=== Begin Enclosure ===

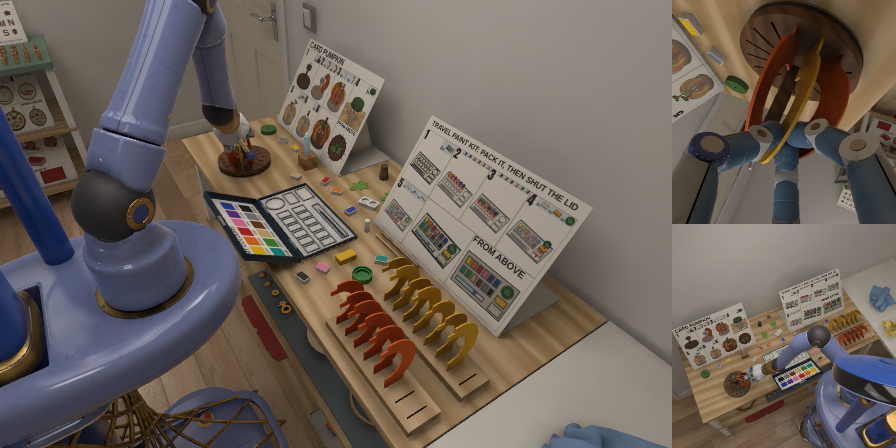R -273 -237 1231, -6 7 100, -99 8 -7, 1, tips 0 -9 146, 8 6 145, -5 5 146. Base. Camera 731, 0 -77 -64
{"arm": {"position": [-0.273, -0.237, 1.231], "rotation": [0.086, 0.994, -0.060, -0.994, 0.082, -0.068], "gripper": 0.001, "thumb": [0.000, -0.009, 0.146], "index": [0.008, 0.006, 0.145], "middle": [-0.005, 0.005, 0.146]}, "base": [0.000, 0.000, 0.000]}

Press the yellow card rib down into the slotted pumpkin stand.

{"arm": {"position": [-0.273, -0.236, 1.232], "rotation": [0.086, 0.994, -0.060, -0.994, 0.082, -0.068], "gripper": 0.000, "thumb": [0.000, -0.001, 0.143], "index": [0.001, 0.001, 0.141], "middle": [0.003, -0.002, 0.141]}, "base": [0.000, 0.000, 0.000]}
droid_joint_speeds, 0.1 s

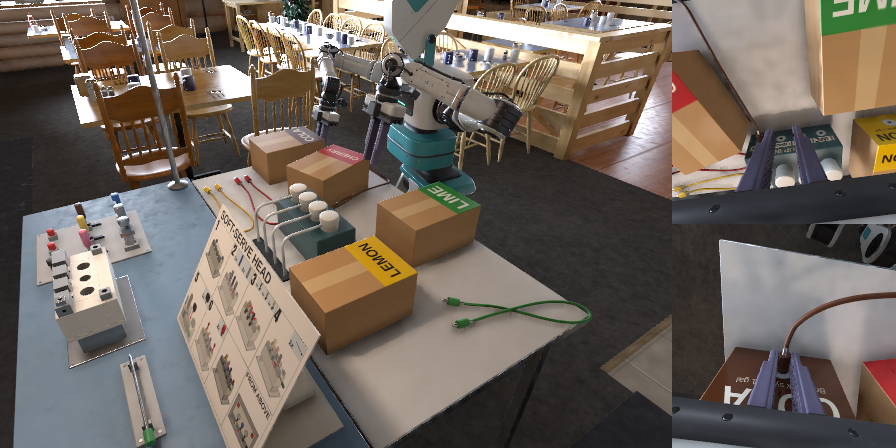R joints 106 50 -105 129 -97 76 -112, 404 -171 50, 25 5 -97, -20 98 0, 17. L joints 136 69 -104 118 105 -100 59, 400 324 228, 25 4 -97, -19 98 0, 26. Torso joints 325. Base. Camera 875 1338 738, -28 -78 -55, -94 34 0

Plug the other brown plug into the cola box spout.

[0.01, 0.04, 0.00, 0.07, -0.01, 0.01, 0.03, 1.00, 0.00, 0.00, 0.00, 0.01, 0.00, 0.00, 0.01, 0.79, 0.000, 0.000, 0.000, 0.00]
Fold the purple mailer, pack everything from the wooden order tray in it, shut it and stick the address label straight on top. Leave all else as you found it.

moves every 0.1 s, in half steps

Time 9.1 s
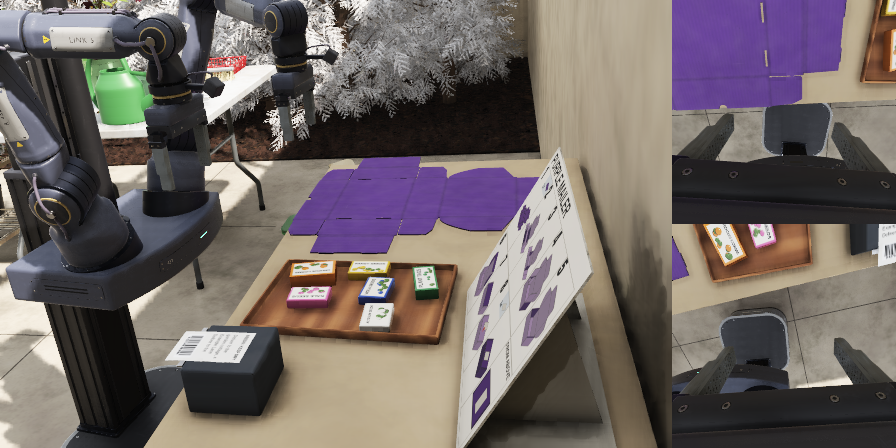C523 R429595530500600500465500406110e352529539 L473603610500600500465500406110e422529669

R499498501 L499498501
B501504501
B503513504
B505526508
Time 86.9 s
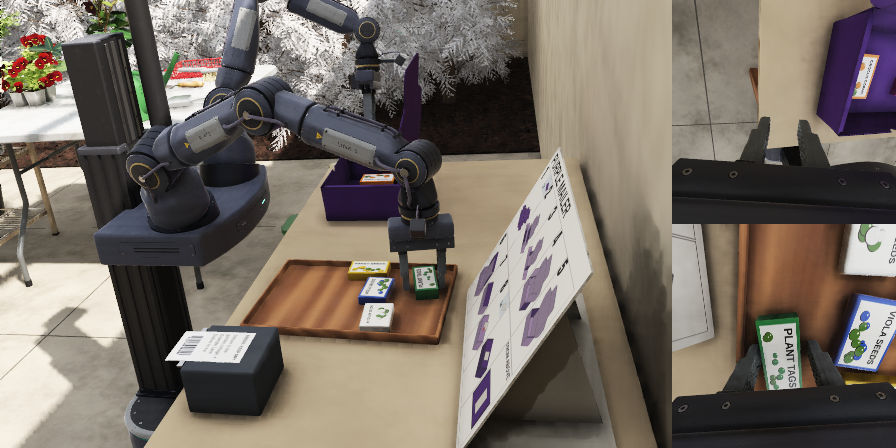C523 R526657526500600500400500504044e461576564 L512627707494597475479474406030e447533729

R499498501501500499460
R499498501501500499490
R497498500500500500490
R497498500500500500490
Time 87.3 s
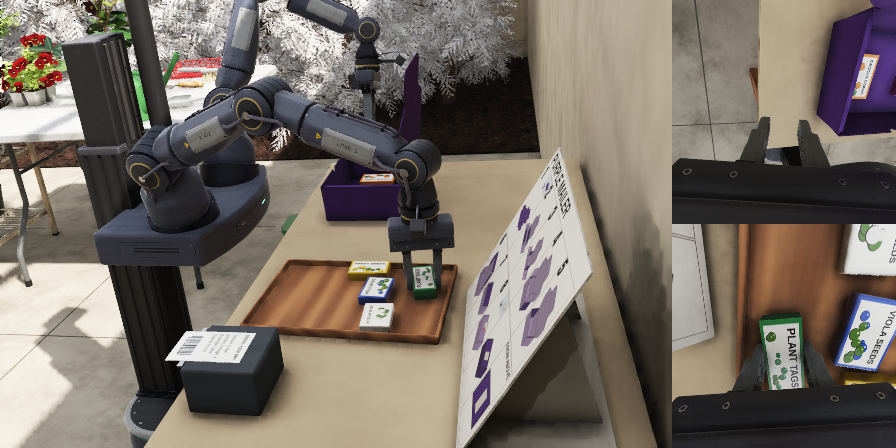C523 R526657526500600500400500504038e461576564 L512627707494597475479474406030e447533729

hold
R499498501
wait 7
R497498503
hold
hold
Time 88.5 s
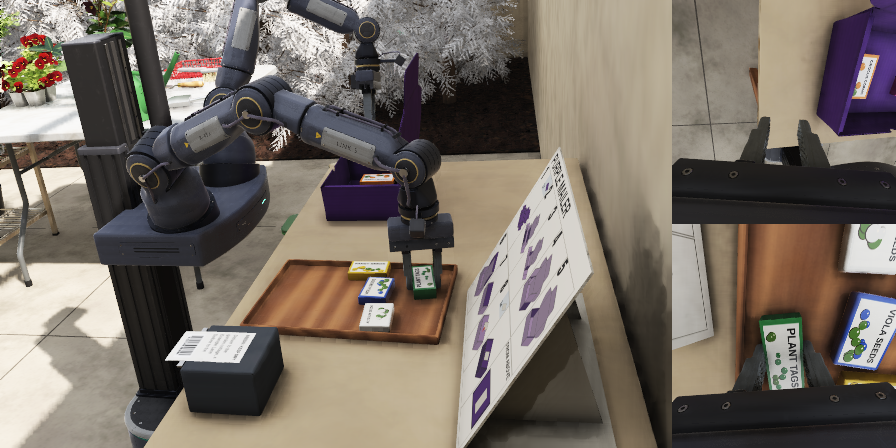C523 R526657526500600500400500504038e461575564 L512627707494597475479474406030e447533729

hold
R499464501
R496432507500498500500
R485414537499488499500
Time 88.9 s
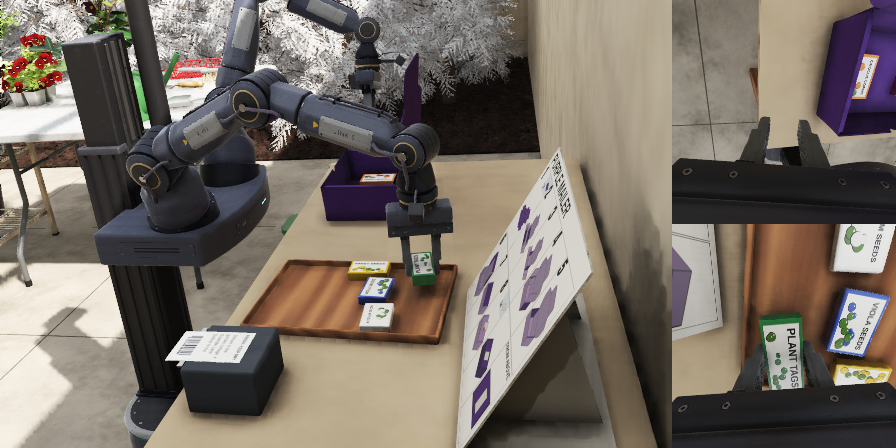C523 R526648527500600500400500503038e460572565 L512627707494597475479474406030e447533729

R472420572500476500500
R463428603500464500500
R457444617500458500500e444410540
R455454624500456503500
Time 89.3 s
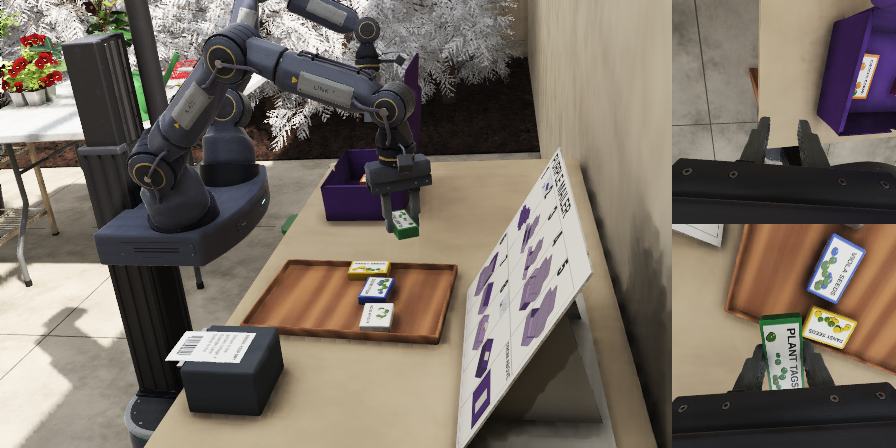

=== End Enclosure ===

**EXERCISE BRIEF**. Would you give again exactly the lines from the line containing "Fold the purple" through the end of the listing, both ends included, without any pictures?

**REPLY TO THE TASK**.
Fold the purple mailer, pack everything from the wooden order tray in it, shut it and stick the address label straight on top. Leave all else as you found it.

moves every 0.1 s, in half steps

Time 9.1 s
C523 R429595530500600500465500406110e352529539 L473603610500600500465500406110e422529669

R499498501 L499498501
B501504501
B503513504
B505526508
Time 86.9 s
C523 R526657526500600500400500504044e461576564 L512627707494597475479474406030e447533729

R499498501501500499460
R499498501501500499490
R497498500500500500490
R497498500500500500490
Time 87.3 s
C523 R526657526500600500400500504038e461576564 L512627707494597475479474406030e447533729

hold
R499498501
wait 7
R497498503
hold
hold
Time 88.5 s
C523 R526657526500600500400500504038e461575564 L512627707494597475479474406030e447533729

hold
R499464501
R496432507500498500500
R485414537499488499500
Time 88.9 s
C523 R526648527500600500400500503038e460572565 L512627707494597475479474406030e447533729

R472420572500476500500
R463428603500464500500
R457444617500458500500e444410540
R455454624500456503500
Time 89.3 s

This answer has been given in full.